Step-by-step explanation:
To find the limit as x approaches 0 of (7x² sin(x))/(sin(x)-x), we can apply L'Hospital's rule. First, let's evaluate the limit as x approaches 0 of the numerator, 7x² sin(x). Using the product rule, we can differentiate 7x² sin(x) with respect to x to get 14x sin(x) + 7x² cos(x). Similarly, let's evaluate the limit of the denominator, sin(x) - x, as x approaches 0. Applying the sine rule and derivative of x with respect to x, we get cos(x) - 1.
Now, we can rewrite the original limit as the limit as x approaches 0 of (14x sin(x) + 7x² cos(x))/(cos(x)-1). Applying L'Hospital's rule again, we differentiate the numerator and the denominator.

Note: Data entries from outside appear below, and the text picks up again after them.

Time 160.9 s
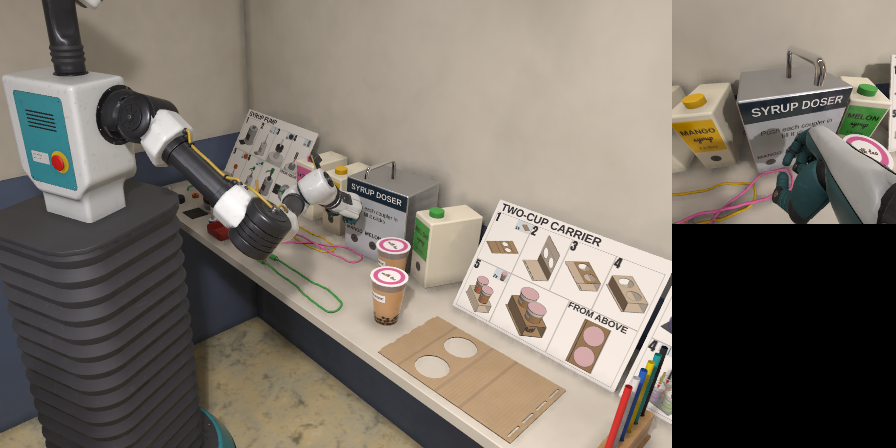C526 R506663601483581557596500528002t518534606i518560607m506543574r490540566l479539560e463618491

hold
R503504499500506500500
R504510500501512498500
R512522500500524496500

Taking the derivative of 14x sin(x) + 7x² cos(x) with respect to x, we get 14sin(x) + 14x cos(x) + 14x cos(x) - 14x² sin(x). Derivative of cos(x) - 1 is -sin(x).
We can simplify the expression in the as x approaches 0 to (14sin(x) + 14x cos(x) + 14x cos(x) - 14x² sin(x))/(-sin(x)). Canceling out common terms and using the fact that sin(0) = 0 and cos(0) = 1, we are left with 28x/(-sin(x)). Taking the limit as x approaches 0, we substitute 0 for x to find that the limit is 0.